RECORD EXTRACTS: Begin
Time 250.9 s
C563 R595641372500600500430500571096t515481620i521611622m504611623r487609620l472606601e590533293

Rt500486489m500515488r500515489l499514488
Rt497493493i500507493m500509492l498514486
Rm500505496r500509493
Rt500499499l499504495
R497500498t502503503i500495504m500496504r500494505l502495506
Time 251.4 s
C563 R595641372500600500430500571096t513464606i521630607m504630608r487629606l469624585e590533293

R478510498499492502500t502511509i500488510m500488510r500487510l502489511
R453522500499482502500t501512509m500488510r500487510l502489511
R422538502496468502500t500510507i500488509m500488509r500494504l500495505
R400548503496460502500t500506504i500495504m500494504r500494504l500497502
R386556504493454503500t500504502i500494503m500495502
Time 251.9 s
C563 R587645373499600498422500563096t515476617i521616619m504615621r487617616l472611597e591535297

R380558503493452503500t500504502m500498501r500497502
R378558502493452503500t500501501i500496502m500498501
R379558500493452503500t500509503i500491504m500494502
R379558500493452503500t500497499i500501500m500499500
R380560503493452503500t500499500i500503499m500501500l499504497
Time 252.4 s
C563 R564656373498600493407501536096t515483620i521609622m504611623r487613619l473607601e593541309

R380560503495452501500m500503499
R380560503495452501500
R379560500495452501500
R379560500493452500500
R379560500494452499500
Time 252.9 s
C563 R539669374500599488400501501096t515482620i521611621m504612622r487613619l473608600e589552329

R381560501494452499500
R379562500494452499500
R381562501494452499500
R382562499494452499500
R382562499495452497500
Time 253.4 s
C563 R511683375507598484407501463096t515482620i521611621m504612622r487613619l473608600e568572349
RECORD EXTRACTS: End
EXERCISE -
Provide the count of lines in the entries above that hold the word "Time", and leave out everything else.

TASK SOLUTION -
6